The idea of taking a mature cell and removing its identity (nuclear reprogramming) so that it can then become any kind of cell, holds great promise for repairing damaged tissue or replacing bone marrow after chemotherapy. Hot on the heels of his recent Nobel prize Dr John B. Gurdon has published today in BioMed Central's open access journal Epigenetics & Chromatin research showing that histone H3.3 deposited by the histone-interacting protein HIRA is a key step in reverting nuclei to a pluripotent type, capable of being any one of many cell types.

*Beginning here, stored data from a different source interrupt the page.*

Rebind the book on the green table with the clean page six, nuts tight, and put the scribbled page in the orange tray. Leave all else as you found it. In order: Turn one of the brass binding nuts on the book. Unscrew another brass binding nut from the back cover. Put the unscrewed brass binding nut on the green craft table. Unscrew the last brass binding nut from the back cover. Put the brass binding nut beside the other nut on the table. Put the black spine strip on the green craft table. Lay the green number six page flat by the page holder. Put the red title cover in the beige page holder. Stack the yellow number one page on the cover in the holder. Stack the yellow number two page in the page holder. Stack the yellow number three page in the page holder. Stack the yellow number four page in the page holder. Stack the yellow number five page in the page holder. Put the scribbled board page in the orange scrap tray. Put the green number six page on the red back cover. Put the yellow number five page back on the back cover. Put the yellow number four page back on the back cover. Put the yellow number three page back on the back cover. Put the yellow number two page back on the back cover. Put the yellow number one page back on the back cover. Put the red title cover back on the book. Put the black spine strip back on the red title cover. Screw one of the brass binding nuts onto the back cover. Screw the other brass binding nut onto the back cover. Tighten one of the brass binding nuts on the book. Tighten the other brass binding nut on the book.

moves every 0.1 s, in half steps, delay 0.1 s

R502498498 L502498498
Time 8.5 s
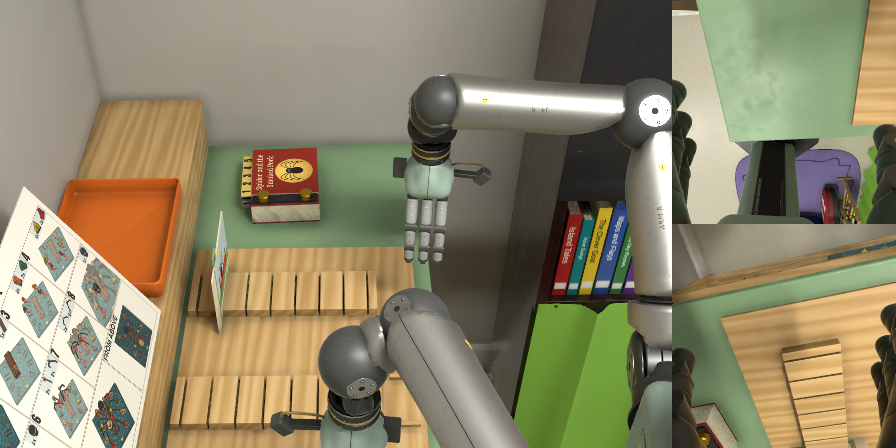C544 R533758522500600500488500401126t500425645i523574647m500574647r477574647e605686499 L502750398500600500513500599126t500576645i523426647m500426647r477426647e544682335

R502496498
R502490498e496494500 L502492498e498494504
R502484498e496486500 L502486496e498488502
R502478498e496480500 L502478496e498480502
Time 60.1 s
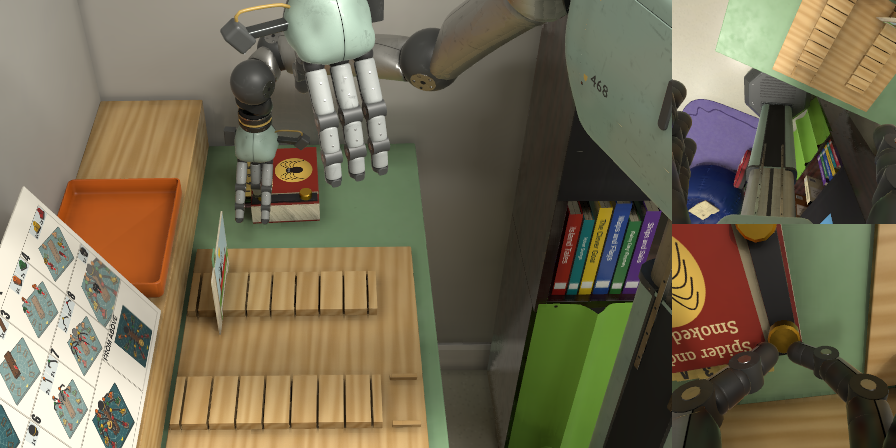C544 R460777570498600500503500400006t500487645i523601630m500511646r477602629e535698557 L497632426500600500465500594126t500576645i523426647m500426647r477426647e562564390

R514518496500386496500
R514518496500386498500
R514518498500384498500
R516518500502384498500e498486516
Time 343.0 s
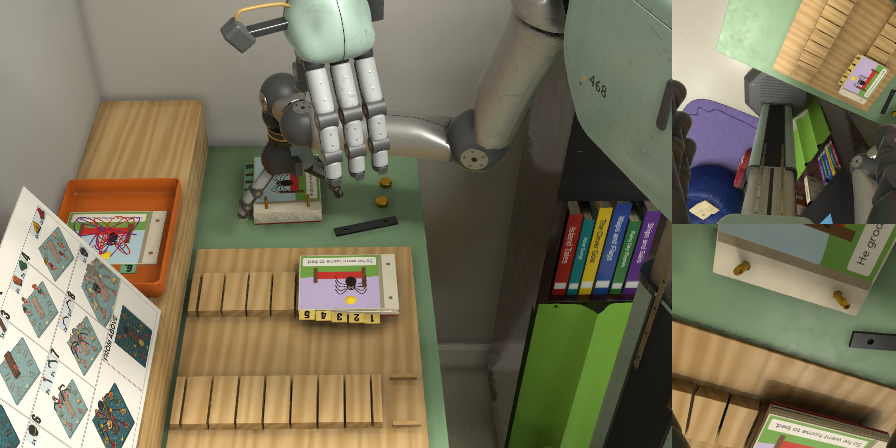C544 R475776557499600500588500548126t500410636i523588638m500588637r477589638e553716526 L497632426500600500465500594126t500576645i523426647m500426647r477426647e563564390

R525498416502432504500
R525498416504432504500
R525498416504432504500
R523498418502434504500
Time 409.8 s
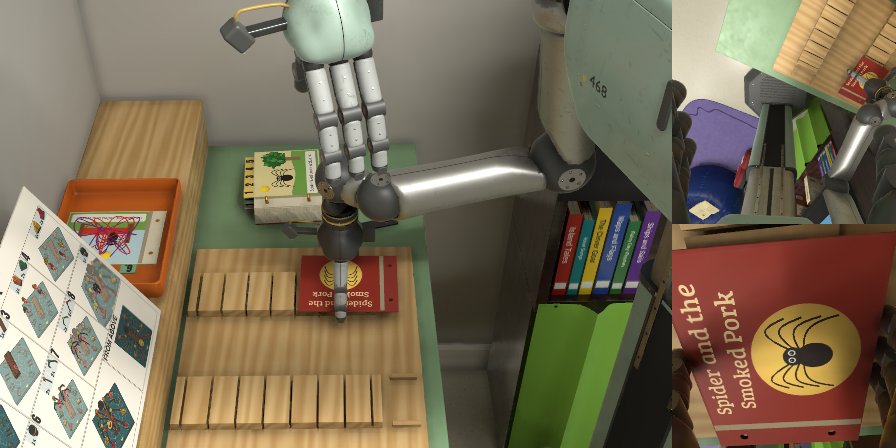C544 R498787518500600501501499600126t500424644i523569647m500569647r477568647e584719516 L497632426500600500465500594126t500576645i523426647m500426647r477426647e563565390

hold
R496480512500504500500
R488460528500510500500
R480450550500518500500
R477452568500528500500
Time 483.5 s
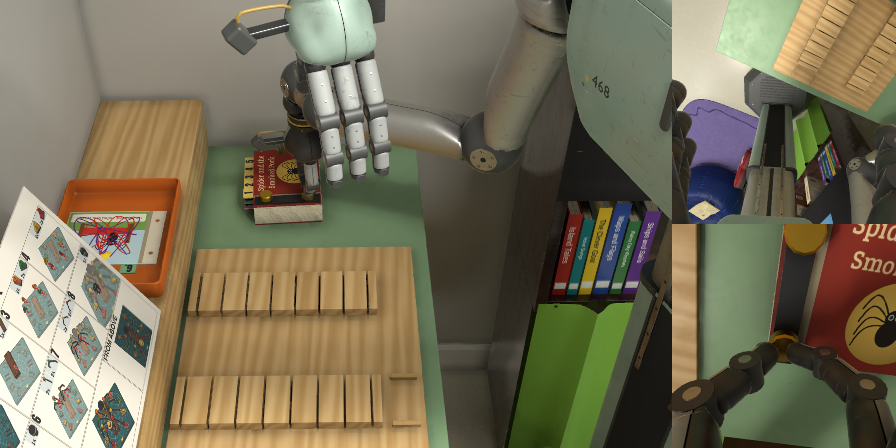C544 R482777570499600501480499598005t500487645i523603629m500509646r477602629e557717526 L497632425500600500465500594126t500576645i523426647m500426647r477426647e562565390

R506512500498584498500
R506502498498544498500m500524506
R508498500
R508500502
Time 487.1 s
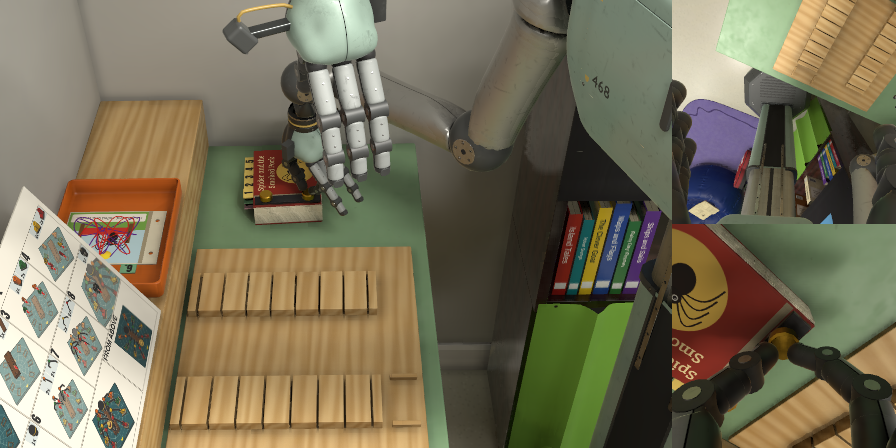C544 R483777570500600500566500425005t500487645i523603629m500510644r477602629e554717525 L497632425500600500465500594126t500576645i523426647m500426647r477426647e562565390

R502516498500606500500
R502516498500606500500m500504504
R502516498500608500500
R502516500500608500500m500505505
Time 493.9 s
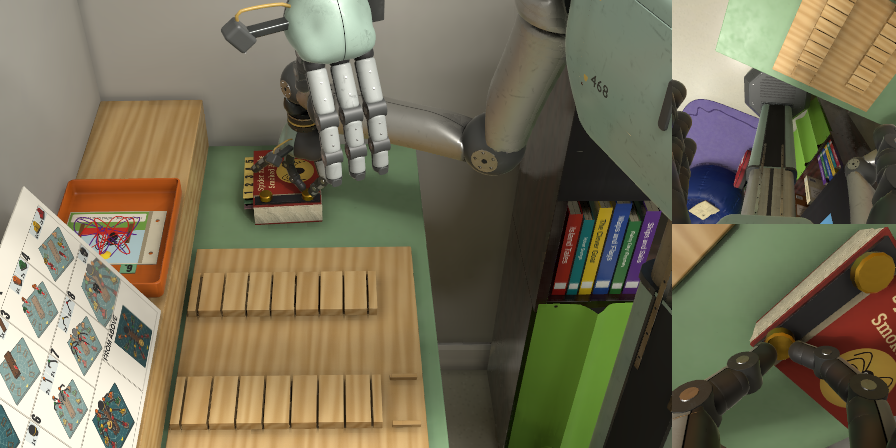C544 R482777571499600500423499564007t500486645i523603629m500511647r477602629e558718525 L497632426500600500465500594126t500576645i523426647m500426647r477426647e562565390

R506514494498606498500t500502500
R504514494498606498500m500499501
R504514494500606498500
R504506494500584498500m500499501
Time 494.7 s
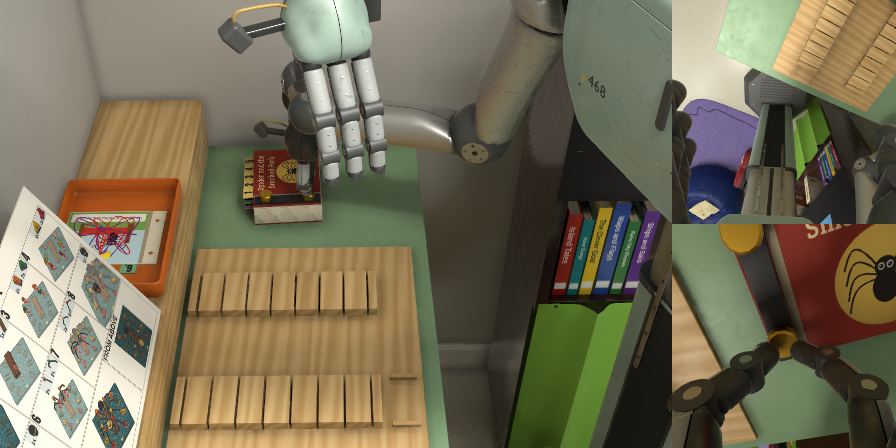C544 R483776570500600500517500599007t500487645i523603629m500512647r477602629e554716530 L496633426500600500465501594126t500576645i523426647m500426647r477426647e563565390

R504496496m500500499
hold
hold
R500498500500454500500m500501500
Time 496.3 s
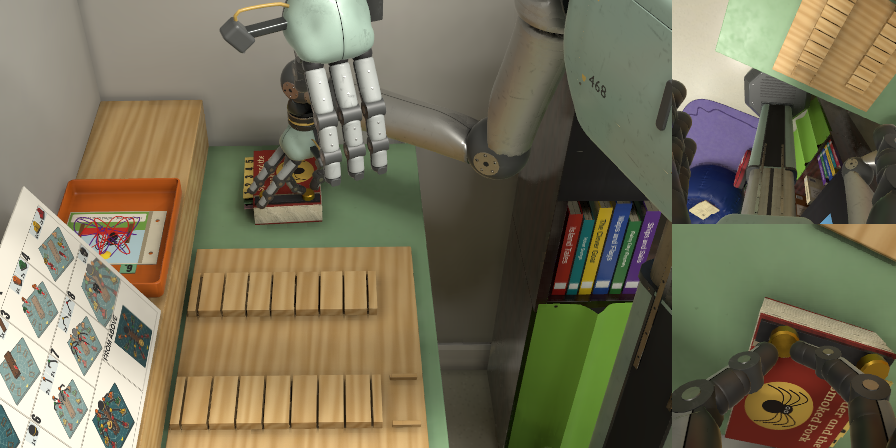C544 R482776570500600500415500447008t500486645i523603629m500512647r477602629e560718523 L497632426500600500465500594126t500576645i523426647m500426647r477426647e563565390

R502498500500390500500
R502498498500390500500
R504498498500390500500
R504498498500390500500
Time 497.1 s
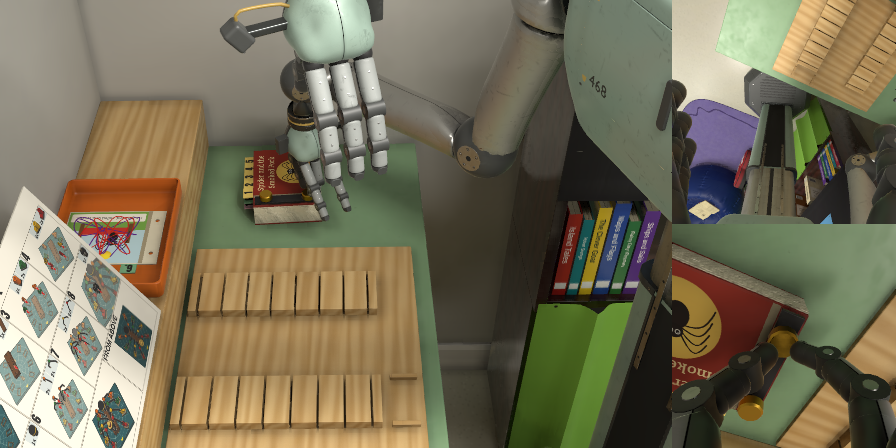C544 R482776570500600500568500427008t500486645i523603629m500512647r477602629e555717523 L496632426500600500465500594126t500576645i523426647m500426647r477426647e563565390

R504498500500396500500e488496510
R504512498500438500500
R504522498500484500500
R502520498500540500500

All of an individual's cells have the same DNA, yet these cells become programmed, as the organism matures, into different types such as heart, or lung or brain. To achieve this different genes are more or less permanently switched off in each cell lineage. As an embryo grows, after a certain number of divisions, it is no longer possible for cells which have gone down the pathway to become something else. For example heart cells cannot be converted into lung tissue, and muscle cells cannot form bone.
One way to reprogram DNA is to transfer the nucleus of a mature cell into an unfertilized egg. Proteins and other factors inside the egg alter the DNA switching some genes on and other off until it resembles the DNA of a pluripotent cell. However there seem to be some difficulties with this method in completely wiping the cell's 'memory'.
One of the mechanisms regulating the activation of genes is chromatin and in particular histones. DNA is wrapped around histones and alteration in how the DNA is wound changes which genes are available to the cell. In order to understand how nuclear reprogramming works Dr Gurdon's team transplanted a mouse nucleus into a frog oocyte (Xenopus laevis). They added fluorescently tagged histones by microinjection, so that they could see where in the cell and nucleus the these histones collected.